We consider an application from the field of natural language processing known as parse ranking. Syntactic parsing refers to the process of analyzing natural language text according to some formal grammar. Due to ambiguity of natural language (“I shot an elephant in my pyjamas.” - just who was in the pyjamas?), a sentence can have multiple grammatically correct parses. In parse ranking, an automated parser generates a set of candidate parsers, which need to be scored according to how well they match the true (human made) parse of the sentence.
This can be modeled as a regression problem, where the data consists of inputs representing sentence-parse pairs, and outputs that are scores describing the ‘goodness’ of the parse for the sentence. The learned predictor should generalize to making predictions for new sentences. In order to represent this requirement in the experimental setup, the training and test data split is done on the level of sentences, so that all parses related to same sentence are put either in the training or test set.
Thus a main feature of the data is that it is not an i.i.d. sample, rather the data is sampled in groups of parses, each group corresponding to one sentence.

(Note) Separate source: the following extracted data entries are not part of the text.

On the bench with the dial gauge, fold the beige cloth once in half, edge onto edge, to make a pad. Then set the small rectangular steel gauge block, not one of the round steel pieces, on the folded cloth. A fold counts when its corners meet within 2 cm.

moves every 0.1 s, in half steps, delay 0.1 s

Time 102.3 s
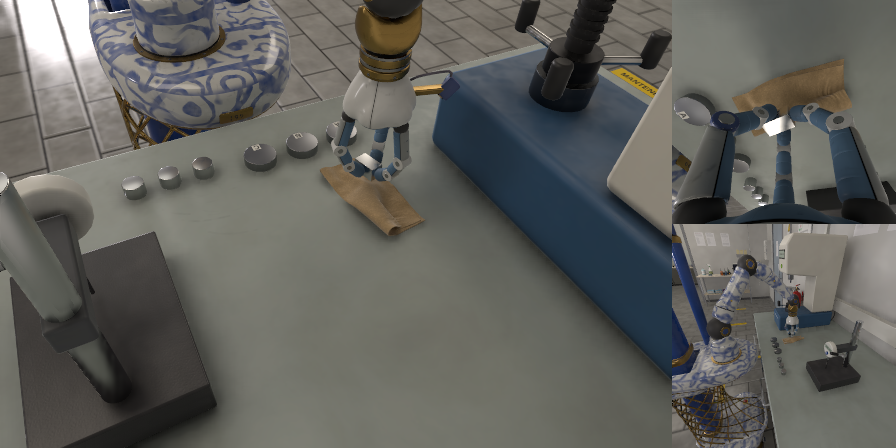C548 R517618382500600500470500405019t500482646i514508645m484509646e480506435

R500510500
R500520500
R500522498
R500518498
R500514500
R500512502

Similar violation of the i.i.d. assumption is common in many other machine learning applications. Typical situations where this type of cross-validation may be required include setting where several instances correspond to same real-world object (e.g. same experiment performed many times, same person at different time points), pairwise data (customer-product, drug-target, query-document, parse-sentence), data corresponding to points in some coordinate system (pixels in image, spatial data, time series data) etc.
The data set¶
The parse ranking data set can be downloaded from here.
First, we load the training set in and examine its properties
import numpy as np
from rlscore.utilities.reader import read_sparse
from rlscore.utilities.cross_validation import map_ids
def print_stats():
X_train = read_sparse("train_2000_x.txt")

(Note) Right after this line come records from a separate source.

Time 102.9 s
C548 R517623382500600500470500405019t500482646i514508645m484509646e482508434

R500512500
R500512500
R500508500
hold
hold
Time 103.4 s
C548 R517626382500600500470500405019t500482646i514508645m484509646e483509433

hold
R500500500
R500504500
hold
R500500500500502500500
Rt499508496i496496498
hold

Y_train = np.loadtxt("train_2000_y.txt")
ids = np.loadtxt("train_2000_qids.txt", dtype=int)
folds = map_ids(ids)
print("Parse data set characteristics")
print("Training set: %d instances, %d features" %X_train.shape)

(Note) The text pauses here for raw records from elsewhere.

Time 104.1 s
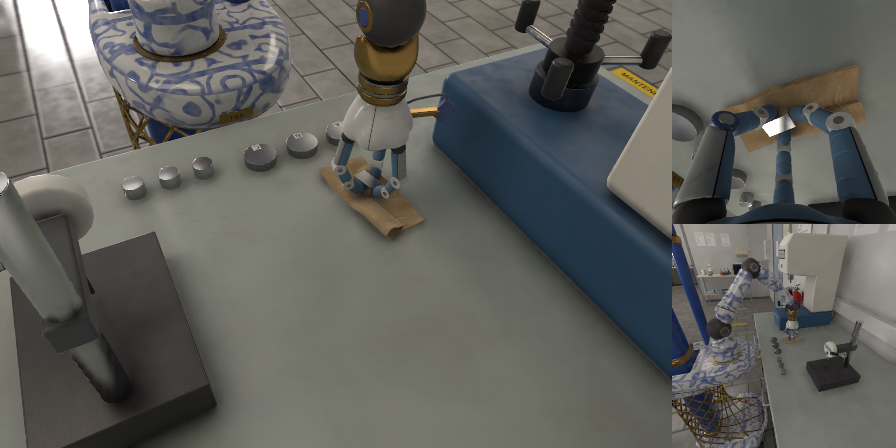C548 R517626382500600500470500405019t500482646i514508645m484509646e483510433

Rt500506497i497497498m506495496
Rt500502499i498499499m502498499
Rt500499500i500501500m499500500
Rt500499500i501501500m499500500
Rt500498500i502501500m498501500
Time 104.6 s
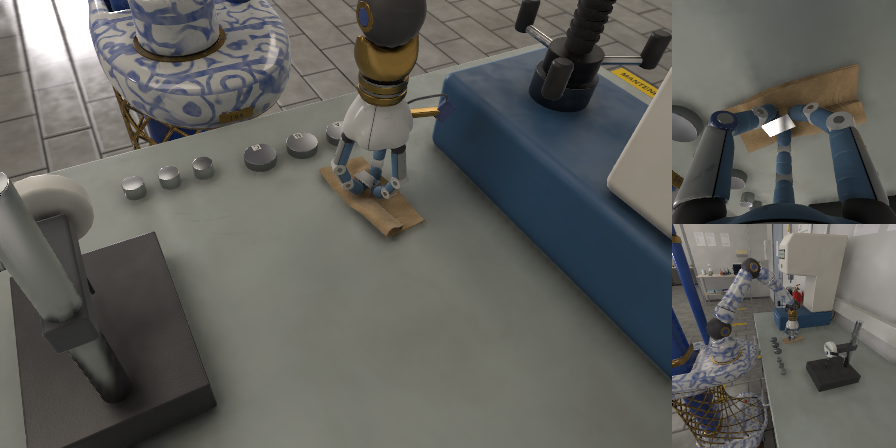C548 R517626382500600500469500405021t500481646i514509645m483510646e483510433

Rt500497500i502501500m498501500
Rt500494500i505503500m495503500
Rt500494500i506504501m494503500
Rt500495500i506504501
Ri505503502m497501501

print("Instances grouped into %d sentences" %len(folds))
if __name__=="__main__":
print_stats()
Parse data set characteristics
Training set: 2000 instances, 195100 features
Instances grouped into 117 sentences
As is common in natural language applications the data is very high dimensional. In addition to the data we load a list of sentence ids, denoting to which sentence each instance is associated with. Finally, with the map_ids function, based on the ids we map the data to fold indices, where each fold contains the indices of all training instances associated with a given sentence. Altogether there are 117 folds each corresponding to a sentence.
Incorrect analysis using leave-one-out¶
As before, we select the regularization parameter using leave-one-out.
import numpy as np
from rlscore.learner import RLS
from rlscore.measure import sqerror
from rlscore.utilities.reader import read_sparse
def train_rls():
#Select regparam with leave-one-out cross-validation
X_train = read_sparse("train_2000_x.txt")
Y_train = np.loadtxt("train_2000_y.txt")
X_test = read_sparse("test_2000_x.txt", X_train.shape[1])
Y_test = np.loadtxt("test_2000_y.txt")
learner = RLS(X_train, Y_train)
best_regparam = None
best_error = float("inf")
#exponential grid of possible regparam values
log_regparams = range(-15, 16)
for log_regparam in log_regparams:
regparam = 2.**log_regparam
#RLS is re-trained with the new regparam, this
#is very fast due to computational short-cut
learner.solve(regparam)
#Leave-one-out cross-validation predictions, this is fast due to
#computational short-cut
P_loo = learner.leave_one_out()
e = sqerror(Y_train, P_loo)
print("regparam 2**%d, loo-error %f" %(log_regparam, e))
if e < best_error:
best_error = e
best_regparam = regparam
learner.solve(best_regparam)
P_test = learner.predict(X_test)
print("best regparam %d loo-error %f" %(best_regparam, best_error))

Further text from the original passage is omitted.